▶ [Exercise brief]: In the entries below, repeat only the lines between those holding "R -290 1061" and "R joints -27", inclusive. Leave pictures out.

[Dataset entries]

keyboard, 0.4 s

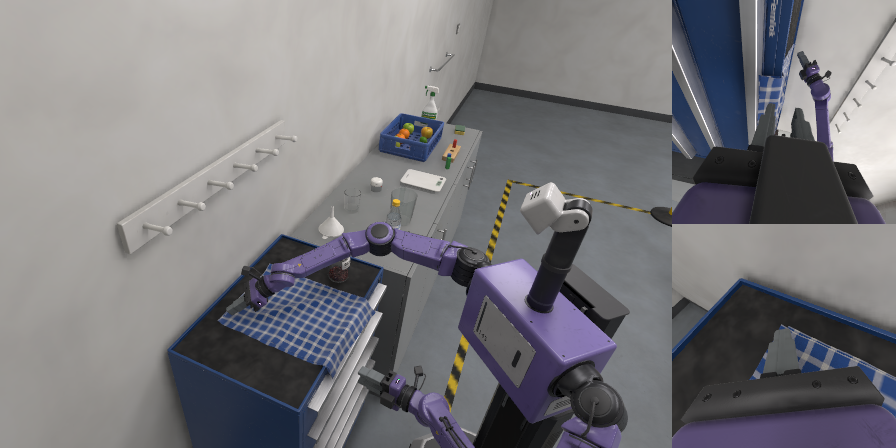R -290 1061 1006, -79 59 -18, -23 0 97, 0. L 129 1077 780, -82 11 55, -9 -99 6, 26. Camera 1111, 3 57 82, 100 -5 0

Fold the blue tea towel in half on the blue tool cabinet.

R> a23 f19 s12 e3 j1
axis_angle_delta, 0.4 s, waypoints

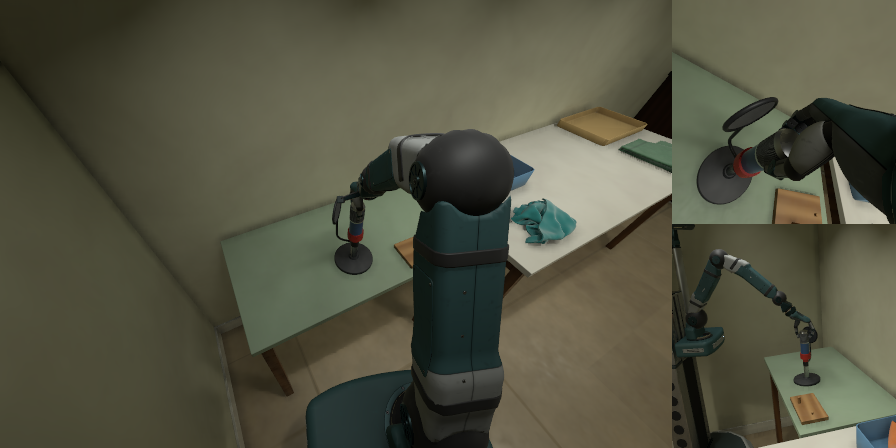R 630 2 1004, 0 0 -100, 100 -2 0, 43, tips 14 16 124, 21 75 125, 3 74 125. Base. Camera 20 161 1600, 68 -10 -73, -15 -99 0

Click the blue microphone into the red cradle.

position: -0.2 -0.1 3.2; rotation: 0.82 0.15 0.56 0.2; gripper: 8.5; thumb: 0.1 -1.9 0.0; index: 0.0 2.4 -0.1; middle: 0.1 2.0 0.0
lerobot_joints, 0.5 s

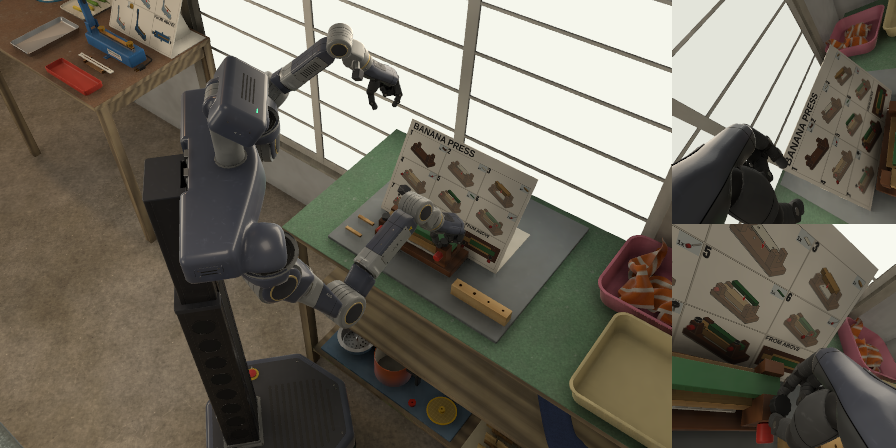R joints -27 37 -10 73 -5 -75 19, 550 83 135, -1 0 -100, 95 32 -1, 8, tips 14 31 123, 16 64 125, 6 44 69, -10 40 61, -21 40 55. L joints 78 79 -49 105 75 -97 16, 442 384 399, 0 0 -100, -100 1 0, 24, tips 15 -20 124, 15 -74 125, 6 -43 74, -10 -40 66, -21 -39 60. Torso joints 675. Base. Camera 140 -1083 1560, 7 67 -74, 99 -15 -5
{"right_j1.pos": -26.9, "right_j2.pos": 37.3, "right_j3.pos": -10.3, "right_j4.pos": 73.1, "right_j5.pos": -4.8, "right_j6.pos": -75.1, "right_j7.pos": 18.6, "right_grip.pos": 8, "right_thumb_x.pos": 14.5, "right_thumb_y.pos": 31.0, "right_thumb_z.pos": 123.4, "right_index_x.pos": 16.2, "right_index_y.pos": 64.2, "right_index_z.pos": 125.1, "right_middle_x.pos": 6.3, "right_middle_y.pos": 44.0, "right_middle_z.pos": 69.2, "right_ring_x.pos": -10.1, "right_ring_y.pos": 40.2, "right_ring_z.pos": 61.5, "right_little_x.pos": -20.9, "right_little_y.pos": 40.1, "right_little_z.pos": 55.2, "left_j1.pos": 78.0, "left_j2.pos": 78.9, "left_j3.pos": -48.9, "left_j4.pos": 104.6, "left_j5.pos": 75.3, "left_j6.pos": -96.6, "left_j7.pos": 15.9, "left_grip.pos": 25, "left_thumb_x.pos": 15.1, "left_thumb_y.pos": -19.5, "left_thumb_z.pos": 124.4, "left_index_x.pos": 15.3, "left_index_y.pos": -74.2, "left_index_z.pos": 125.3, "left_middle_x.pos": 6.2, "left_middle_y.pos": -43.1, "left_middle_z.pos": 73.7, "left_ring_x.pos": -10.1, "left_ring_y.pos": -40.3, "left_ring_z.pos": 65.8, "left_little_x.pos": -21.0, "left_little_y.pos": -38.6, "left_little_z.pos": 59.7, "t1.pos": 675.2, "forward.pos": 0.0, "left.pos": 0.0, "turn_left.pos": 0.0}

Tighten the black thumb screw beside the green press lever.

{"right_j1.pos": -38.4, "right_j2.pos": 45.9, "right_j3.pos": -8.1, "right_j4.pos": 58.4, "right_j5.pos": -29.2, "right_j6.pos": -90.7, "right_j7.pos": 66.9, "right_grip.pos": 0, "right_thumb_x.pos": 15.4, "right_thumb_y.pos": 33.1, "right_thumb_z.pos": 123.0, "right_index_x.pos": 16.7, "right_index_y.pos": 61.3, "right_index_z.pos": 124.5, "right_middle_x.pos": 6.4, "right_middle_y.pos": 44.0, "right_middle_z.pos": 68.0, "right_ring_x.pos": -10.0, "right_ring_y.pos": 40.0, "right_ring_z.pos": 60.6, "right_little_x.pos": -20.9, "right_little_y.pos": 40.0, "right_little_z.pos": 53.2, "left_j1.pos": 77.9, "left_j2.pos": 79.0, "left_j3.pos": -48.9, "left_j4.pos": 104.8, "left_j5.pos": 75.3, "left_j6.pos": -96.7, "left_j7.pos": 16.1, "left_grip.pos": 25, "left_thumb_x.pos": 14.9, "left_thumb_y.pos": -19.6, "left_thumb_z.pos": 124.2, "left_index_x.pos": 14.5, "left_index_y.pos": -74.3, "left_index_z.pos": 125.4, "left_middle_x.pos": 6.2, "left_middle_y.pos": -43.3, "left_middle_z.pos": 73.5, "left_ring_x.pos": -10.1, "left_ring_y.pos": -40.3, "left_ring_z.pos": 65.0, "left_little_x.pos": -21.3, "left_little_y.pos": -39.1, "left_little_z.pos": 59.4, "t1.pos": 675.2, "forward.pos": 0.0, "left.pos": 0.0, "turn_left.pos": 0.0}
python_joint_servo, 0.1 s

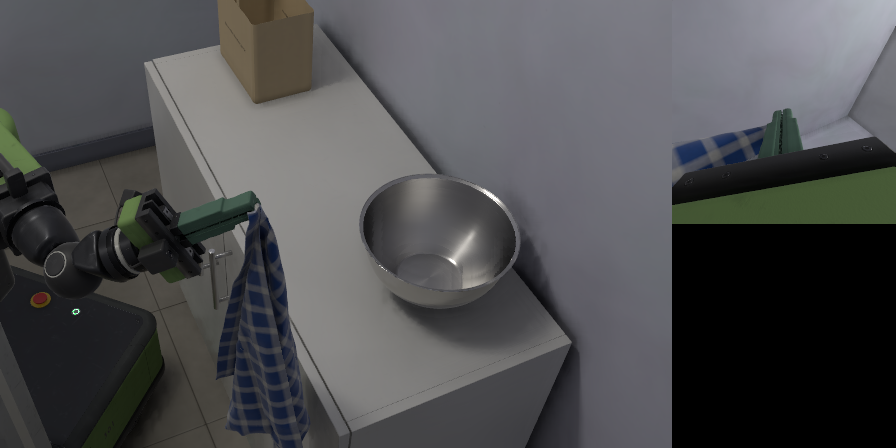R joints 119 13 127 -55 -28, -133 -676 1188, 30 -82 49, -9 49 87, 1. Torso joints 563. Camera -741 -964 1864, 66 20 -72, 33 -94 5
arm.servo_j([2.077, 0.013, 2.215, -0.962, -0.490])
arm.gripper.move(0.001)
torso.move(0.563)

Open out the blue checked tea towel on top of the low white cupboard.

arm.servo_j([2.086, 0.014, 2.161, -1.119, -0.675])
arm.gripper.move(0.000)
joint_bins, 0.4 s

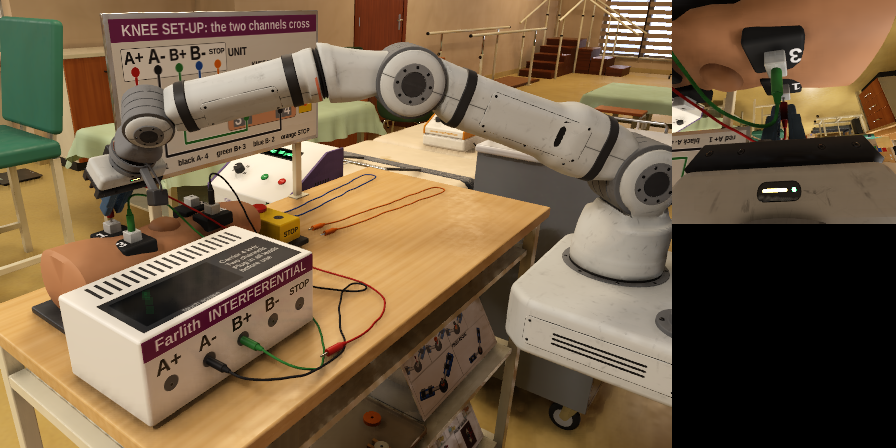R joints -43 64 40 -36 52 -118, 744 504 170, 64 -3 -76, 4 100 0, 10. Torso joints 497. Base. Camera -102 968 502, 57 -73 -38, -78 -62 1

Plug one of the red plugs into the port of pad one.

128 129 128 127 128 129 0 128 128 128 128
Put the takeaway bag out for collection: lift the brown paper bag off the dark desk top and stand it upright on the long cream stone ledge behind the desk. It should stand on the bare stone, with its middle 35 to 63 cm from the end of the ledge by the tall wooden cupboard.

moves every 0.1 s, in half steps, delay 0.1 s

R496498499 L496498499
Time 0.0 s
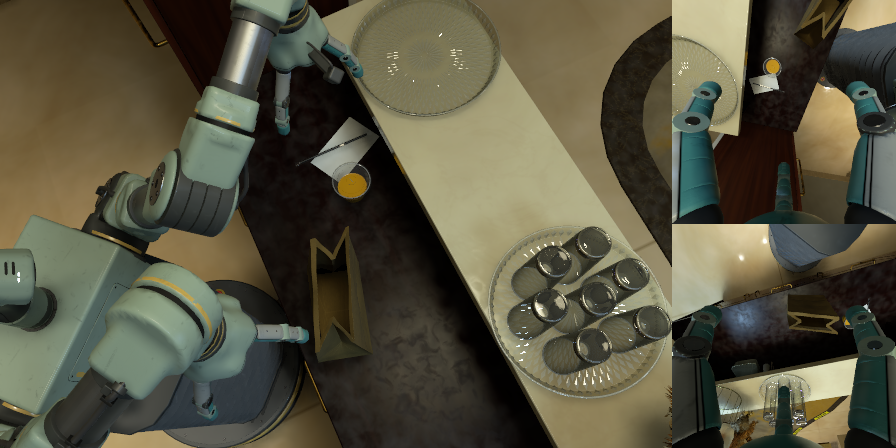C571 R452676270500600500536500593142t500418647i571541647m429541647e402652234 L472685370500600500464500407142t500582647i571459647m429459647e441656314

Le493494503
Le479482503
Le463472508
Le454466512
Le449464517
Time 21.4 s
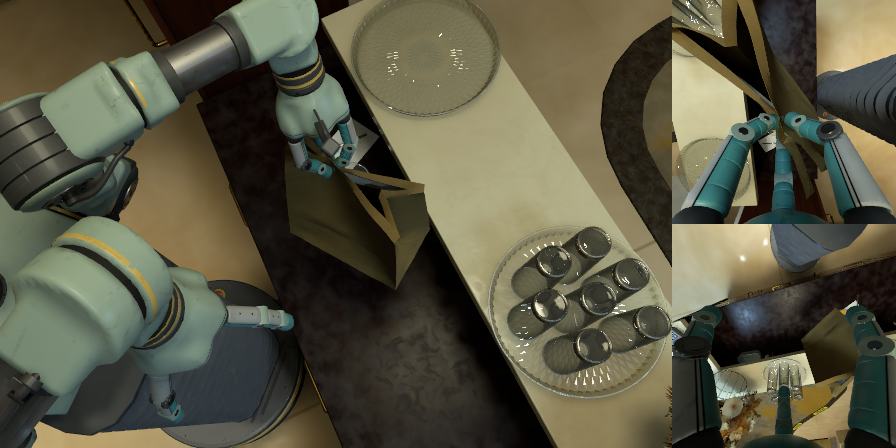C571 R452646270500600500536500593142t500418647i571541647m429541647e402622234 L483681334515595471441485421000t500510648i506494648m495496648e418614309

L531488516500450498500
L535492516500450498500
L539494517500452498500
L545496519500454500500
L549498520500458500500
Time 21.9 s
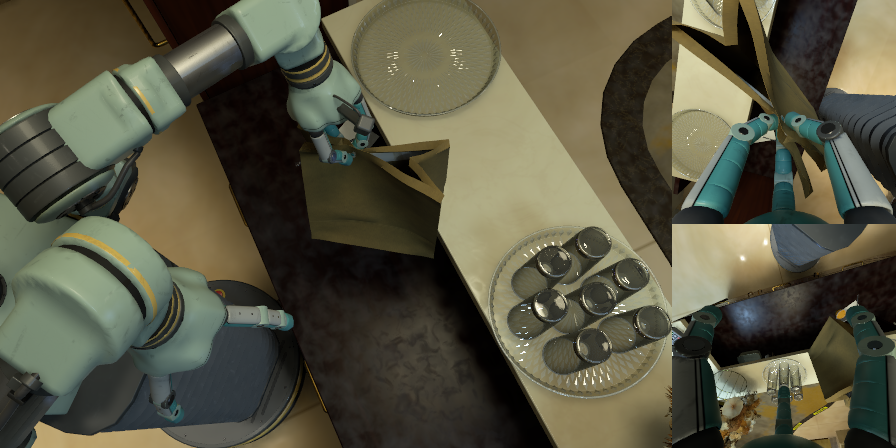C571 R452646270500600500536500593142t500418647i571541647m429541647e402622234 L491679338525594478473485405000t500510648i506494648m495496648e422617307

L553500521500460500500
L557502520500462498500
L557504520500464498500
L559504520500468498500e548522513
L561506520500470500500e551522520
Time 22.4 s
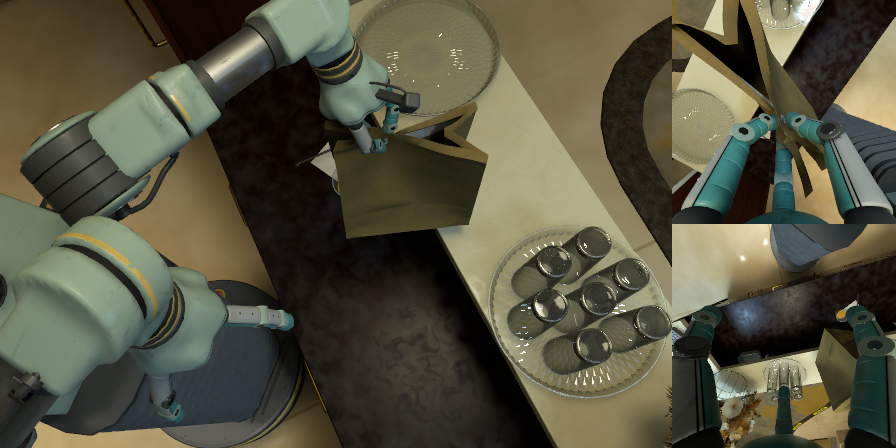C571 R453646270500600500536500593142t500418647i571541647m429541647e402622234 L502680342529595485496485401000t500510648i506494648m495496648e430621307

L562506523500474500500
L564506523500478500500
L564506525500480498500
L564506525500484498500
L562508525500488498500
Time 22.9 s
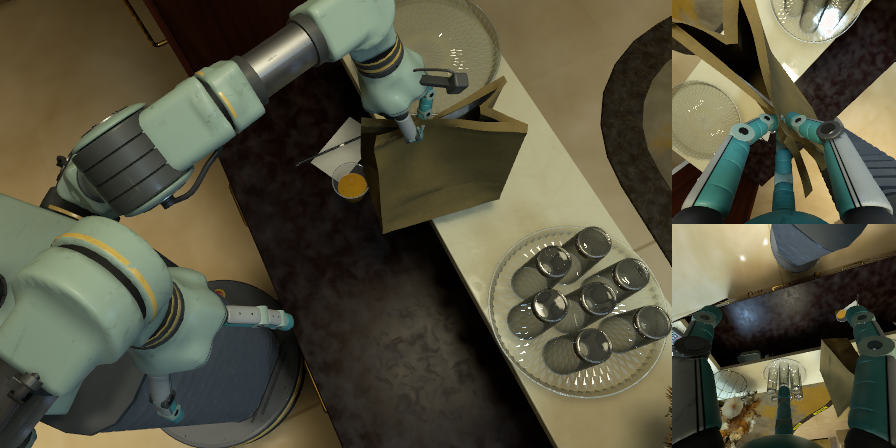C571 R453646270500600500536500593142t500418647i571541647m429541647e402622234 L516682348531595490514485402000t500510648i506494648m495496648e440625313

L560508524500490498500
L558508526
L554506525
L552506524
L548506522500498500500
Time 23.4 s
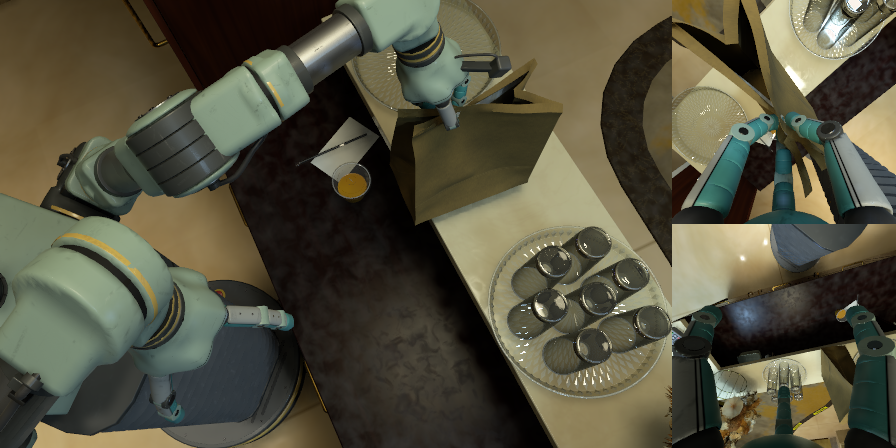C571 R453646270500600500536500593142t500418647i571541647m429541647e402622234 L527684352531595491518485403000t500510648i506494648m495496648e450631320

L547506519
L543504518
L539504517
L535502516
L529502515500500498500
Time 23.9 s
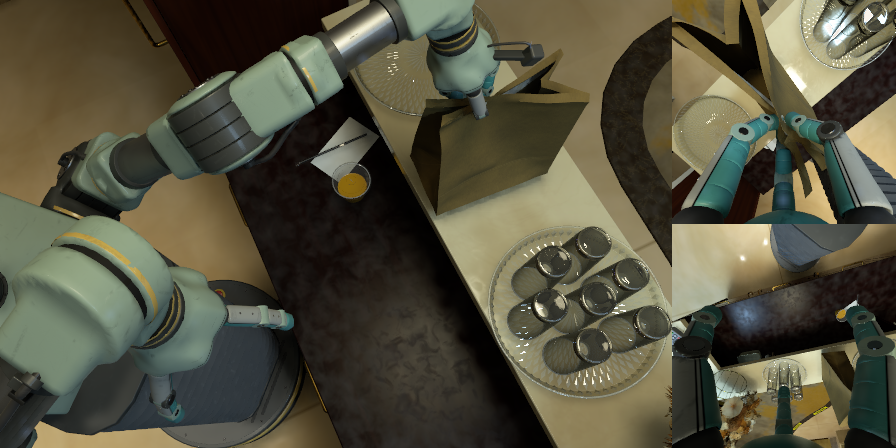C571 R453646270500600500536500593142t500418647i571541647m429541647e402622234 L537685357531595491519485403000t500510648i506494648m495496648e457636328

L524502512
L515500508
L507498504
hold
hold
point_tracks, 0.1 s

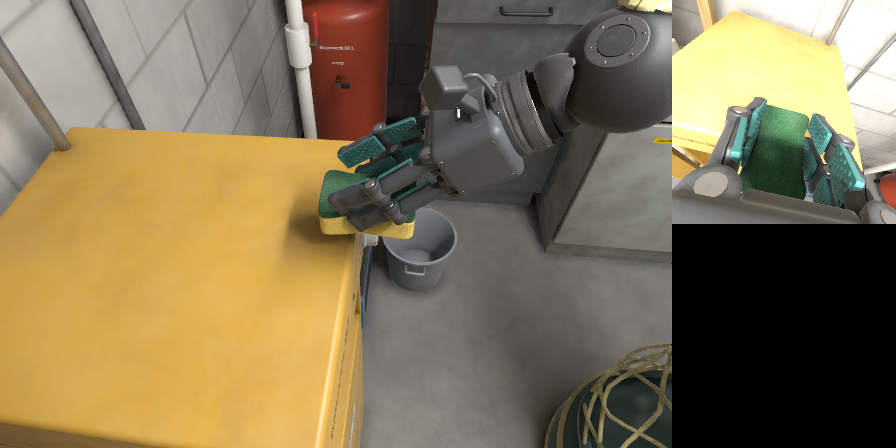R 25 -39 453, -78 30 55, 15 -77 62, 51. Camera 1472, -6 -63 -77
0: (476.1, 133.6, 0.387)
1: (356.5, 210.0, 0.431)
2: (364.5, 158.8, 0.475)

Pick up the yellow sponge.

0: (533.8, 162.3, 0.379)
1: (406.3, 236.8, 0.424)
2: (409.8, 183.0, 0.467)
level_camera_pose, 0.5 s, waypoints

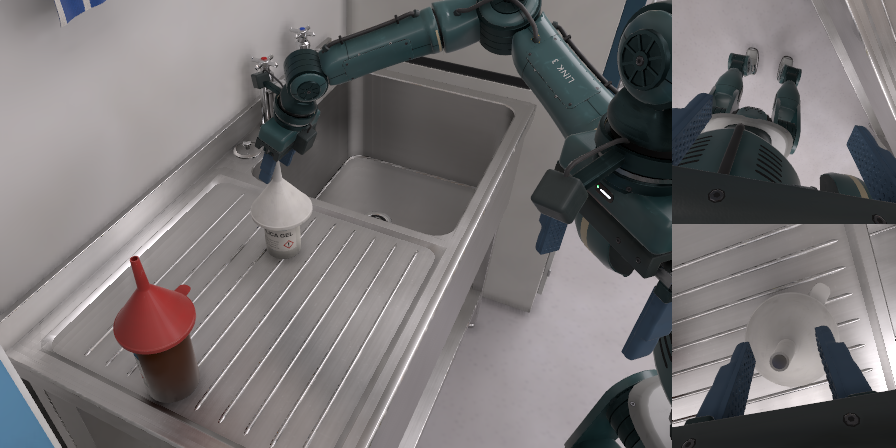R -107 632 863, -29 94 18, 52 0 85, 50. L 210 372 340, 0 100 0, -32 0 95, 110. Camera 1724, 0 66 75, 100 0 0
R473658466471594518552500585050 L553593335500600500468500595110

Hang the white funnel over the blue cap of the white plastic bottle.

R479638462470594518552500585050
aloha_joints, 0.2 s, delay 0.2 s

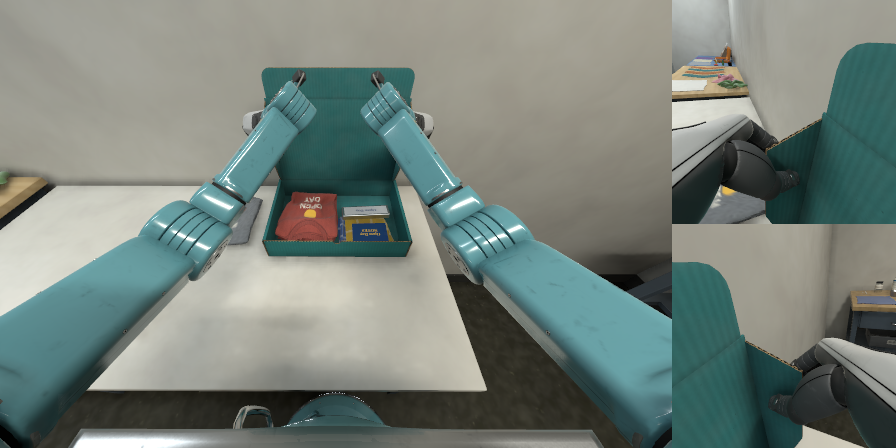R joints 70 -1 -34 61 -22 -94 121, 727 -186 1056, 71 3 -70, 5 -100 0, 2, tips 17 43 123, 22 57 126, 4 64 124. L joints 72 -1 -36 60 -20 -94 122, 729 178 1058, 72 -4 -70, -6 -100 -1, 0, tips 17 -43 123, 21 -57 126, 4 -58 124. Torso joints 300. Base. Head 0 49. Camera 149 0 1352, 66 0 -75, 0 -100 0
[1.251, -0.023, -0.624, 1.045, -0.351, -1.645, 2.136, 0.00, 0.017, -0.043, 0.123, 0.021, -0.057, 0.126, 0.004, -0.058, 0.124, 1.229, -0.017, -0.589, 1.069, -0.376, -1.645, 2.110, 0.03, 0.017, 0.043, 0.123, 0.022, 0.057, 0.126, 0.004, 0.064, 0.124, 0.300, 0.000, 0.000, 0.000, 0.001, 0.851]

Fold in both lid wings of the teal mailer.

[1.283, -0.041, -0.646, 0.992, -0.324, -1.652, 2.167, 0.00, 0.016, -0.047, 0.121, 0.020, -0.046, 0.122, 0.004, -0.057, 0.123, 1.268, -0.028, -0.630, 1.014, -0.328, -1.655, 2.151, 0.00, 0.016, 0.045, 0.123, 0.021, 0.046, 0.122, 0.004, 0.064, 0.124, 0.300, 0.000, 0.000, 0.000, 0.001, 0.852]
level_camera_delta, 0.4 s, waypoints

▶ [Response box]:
R -290 1061 1006, -79 59 -18, -23 0 97, 0. L 129 1077 780, -82 11 55, -9 -99 6, 26. Camera 1111, 3 57 82, 100 -5 0

Fold the blue tea towel in half on the blue tool cabinet.

R> a23 f19 s12 e3 j1
axis_angle_delta, 0.4 s, waypoints

R 630 2 1004, 0 0 -100, 100 -2 0, 43, tips 14 16 124, 21 75 125, 3 74 125. Base. Camera 20 161 1600, 68 -10 -73, -15 -99 0

Click the blue microphone into the red cradle.

position: -0.2 -0.1 3.2; rotation: 0.82 0.15 0.56 0.2; gripper: 8.5; thumb: 0.1 -1.9 0.0; index: 0.0 2.4 -0.1; middle: 0.1 2.0 0.0
lerobot_joints, 0.5 s

R joints -27 37 -10 73 -5 -75 19, 550 83 135, -1 0 -100, 95 32 -1, 8, tips 14 31 123, 16 64 125, 6 44 69, -10 40 61, -21 40 55. L joints 78 79 -49 105 75 -97 16, 442 384 399, 0 0 -100, -100 1 0, 24, tips 15 -20 124, 15 -74 125, 6 -43 74, -10 -40 66, -21 -39 60. Torso joints 675. Base. Camera 140 -1083 1560, 7 67 -74, 99 -15 -5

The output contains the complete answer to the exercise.